Now, one might argue that why to waste time experimenting with several models and algorithms when you can simply go for a complex neural network and be done with it?”. This is very wrong and considered a bad practice.
First of all, just because you are opting for a complex architecture for your model doesn’t directly ensure a good inference performance. Deep neural networks with very complex architectures suffer from several problems, namely information loss, weight decay, and overfitting, which can very severely affect the model’s performance.
Secondly, it is very important to consider a performance-to-price ratio for your model. Deploying a complex architecture on a server will require a lot more computational resources as compared to a simpler architecture, which simply means a higher cost of operation. On the other hand, if you are getting an almost equal or very slightly less performance with a simpler architecture, you should go with the latter one due to its better P2P ratio.
Other than this, sometimes a model may not have a good performance for a certain hyperparameter value set but will perform exceptionally well on another set of hyperparameters.
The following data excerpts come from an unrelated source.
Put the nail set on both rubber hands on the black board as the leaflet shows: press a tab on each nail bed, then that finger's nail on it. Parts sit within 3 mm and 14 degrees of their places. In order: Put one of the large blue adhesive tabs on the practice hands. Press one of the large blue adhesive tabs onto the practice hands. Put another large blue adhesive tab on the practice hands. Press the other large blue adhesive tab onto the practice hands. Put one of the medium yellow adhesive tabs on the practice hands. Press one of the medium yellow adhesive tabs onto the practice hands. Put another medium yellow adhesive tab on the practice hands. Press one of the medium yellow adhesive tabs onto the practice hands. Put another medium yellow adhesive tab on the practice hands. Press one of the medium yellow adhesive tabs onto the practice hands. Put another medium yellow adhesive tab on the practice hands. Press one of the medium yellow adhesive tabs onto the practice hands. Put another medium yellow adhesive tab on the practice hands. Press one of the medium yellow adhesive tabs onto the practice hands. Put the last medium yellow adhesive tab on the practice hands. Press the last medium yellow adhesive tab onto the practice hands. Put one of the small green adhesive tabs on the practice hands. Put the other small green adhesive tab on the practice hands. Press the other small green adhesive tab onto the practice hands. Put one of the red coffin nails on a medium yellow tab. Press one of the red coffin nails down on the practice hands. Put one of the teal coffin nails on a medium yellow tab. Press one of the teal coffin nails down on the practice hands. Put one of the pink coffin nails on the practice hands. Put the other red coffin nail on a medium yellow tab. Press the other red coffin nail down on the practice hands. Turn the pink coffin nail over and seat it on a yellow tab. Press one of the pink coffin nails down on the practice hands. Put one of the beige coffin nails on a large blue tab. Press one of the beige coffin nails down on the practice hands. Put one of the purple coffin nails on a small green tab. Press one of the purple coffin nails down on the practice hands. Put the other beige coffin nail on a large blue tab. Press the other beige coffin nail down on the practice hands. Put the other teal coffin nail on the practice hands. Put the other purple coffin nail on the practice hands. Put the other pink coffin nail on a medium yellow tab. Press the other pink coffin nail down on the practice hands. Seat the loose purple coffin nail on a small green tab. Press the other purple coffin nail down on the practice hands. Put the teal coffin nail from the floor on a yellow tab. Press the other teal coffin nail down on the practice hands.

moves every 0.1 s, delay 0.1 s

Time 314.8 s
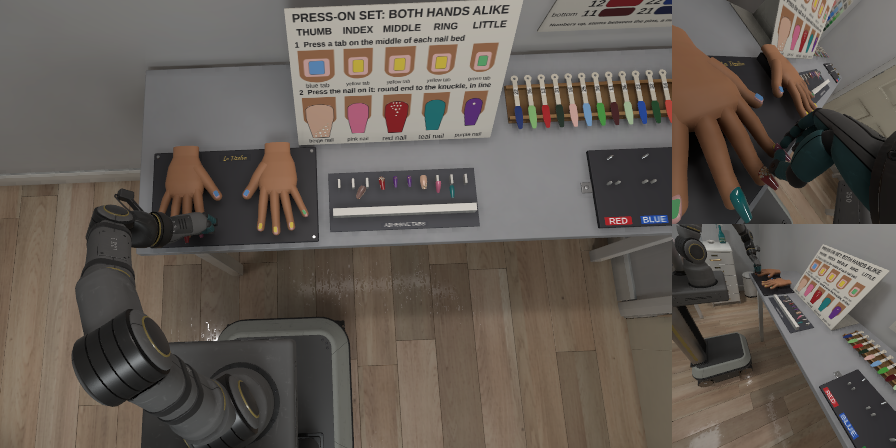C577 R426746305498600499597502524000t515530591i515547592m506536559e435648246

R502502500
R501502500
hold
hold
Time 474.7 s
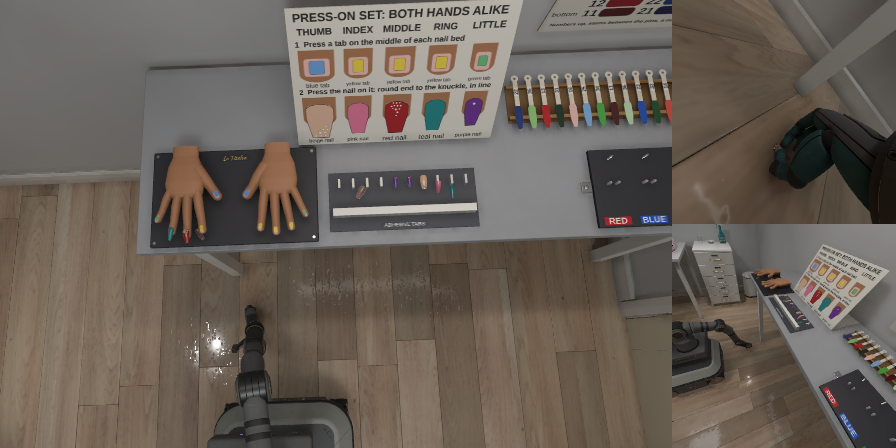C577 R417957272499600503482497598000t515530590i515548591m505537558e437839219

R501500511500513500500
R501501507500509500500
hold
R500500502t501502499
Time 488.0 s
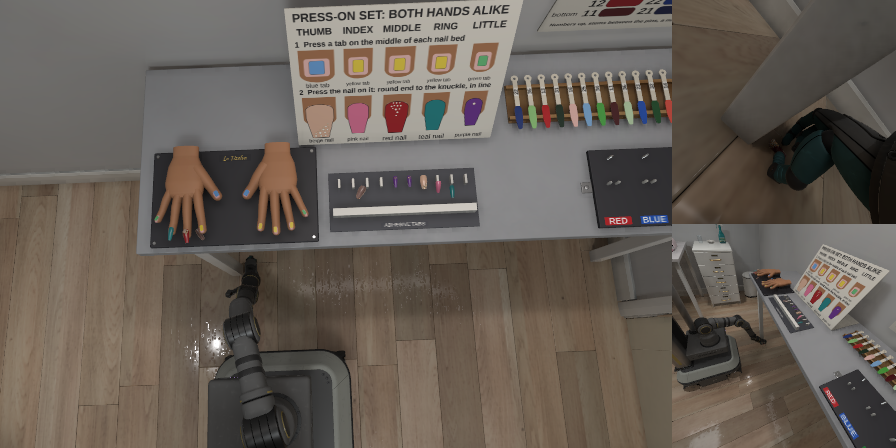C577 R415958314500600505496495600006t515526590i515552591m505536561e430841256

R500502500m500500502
For example, let’s say we are working on a K-means clustering model. For the k-value 4 (i.e., 4 clusters), we get a very high loss. But on the other hand, with k-value 6, we not only get a significantly lower loss but at the same time pretty accurate inference. Therefore, tweaking the hyperparameters can sometimes result in a major performance boost!
I hope this made it clear why experimenting with different model architectures and hyperparameters is important.
Now onto the last part.
Learn to Deploy Your Models
If you are a Data Scientist in the current job market, you must know how to deploy your models. A Data Scientist who knows MLOps and can deploy his model on a server so that the client can use it is instantly better than a ton of other, generic Data Scientists. Some of the highest paying Data Science jobs require a good knowledge and experience of MLOps. So, it’ll help you in landing a good job if you have a strong grasp over concepts like how to use a Django/Flask server to deploy your models, how to use REST APIs to perform inference from a remote server, and, have good experience with technologies like Docker and Kubernetes.
At the beginning of this article, it was said that this article is for beginners and self-learners. Now a lot of terms in these articles were not exactly beginner-friendly, as expected. So, I’d advise you to start doing some research on our website itself if you don’t know out of those mentioned above. These are some of the most sought-after Data Science skills and best practices for the current job scenario. So if you want to stand out from the rest of the crowd, make sure you get proficient in all these skills.